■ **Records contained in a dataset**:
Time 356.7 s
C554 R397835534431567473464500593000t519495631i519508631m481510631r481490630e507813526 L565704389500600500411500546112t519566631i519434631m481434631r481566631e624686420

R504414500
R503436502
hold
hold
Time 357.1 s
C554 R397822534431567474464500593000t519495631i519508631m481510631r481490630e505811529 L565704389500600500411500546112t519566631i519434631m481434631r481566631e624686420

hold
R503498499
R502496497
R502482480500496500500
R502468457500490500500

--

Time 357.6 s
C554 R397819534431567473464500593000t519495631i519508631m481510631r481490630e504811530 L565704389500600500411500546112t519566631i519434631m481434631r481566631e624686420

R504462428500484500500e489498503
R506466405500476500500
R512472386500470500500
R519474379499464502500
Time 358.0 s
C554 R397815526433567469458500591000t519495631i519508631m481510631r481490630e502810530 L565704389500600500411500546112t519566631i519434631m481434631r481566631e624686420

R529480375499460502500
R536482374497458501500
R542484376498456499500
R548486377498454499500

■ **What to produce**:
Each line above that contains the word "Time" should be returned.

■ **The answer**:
Time 356.7 s
Time 357.1 s
Time 357.6 s
Time 358.0 s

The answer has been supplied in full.